I struggle a bit to put my finger on quite why, but since I became a parent I’ve realised just how fortunate my daughter is. I’ve spent many sleepless nights worrying about children here in the UK that don’t have three meals a day, who don’t have a safe warm house to live in and toys to play with. I want to provide my daughter with everything she wants and needs – that’s a mother’s instinct – and I know that the few times I can’t give her something (admittedly normally something trivial) it does break my heart.
I was fascinated and pleased therefore (if pleased is the right word to use here) to read yesterday about Save The Children‘s new campaign to raise money to help UK families in poverty. Their It Shouldn’t Happen Here report into child poverty in the UK makes sad reading. You’d have to be pretty heart-less not to be moved by stories of parents going without meals so that their children do not miss out. Children who don’t have new shoes that fit for the new school term, or don’t have a warm coat for winter.
What has upset me somewhat is this morning’s Daily Mail article entitled How can Save The Children equate British families with the starving poor of Africa? Well, for a start I don’t believe that Save The Children have tries to equate the two. In everything I’ve read in the last 24 hours in the online media I have not seen one thing where anyone from STC has said that things here in the UK are like those in Africa. The Daily Mail also seems to use their article to say that it’s all a political stunt and complaining that the accompanying TV advert uses actors rather then real children in poverty like the ones for their Africa campaigns do.
The comments left on the Daily Mail article have also left me feeling somewhat exasperated. Lots of the comments talk about how the whole “situation” is due to people being given benefits that they then spend on flat-screen TVs, Sky subscriptions, smart phones, cigarettes and alcohol, rather than on their children. I agree that I have little sympathy for the parents that don’t prioritise their children ahead of themselves (and I struggle to understand how they do so), but that is not the children’s fault. They should not have to suffer because of their parents.

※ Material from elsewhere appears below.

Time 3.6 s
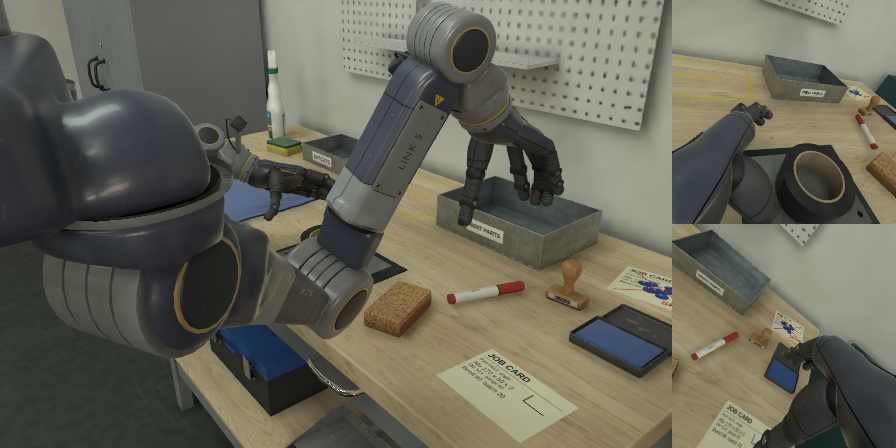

There are plenty of parents though who don’t spend money on luxuries like this and still struggle to make ends meet and to give their children what they need. This may be because these parents can not find work, or because they can’t bring in an income sufficient to meet their outgoings, but whatever the reason I believe that STC is right to help families like this so that the children do not suffer and they have a proper childhood.
Save The Children are planning to use the money raised in two directions: their Families and Schools Together project to use education as a route out of poverty, and Eat, Sleep, Learn, Play which aims to provide families with household essentials. There is one thing that still seems to be missing for me though.

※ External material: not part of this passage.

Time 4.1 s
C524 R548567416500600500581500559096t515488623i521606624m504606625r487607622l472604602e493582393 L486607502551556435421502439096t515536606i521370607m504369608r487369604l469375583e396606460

What about those parents who fail to provide for their children because they simply do not know how to. Parents who don’t know how to budget with the income that they have to make it go as far as possible. Money management skills are not necessarily taught in schools and aren’t obvious to many.
In some cases this may include those parents who prioritise their own cigarette and alcohol costs above those of food for balanced meals for their children. It is a fact that some young adults do not know what their children should have to be eating a balanced diet and they don’t understand the health benefits associated with fruit and veg. They don’t know about where they can get cheap furniture or clothes, or they may not have access to transport meaning that they can’t physically get to the big supermarkets that stock the value ranges of food that mean balanced meals are possible on their budget. Where is the support for these parents and their children in terms of education and enabling them?
I worry that without this level of support and education we could be in a vicious circle where one generation does not learn from the previous one. Do other charities provide this support? Should STC be doing this too, or maybe they are doing so without realising it? Is this the role of schools or local councils?
Whatever happens, without this being done by someone more children will suffer through no fault of their own and that is something that I’m sure none of us want.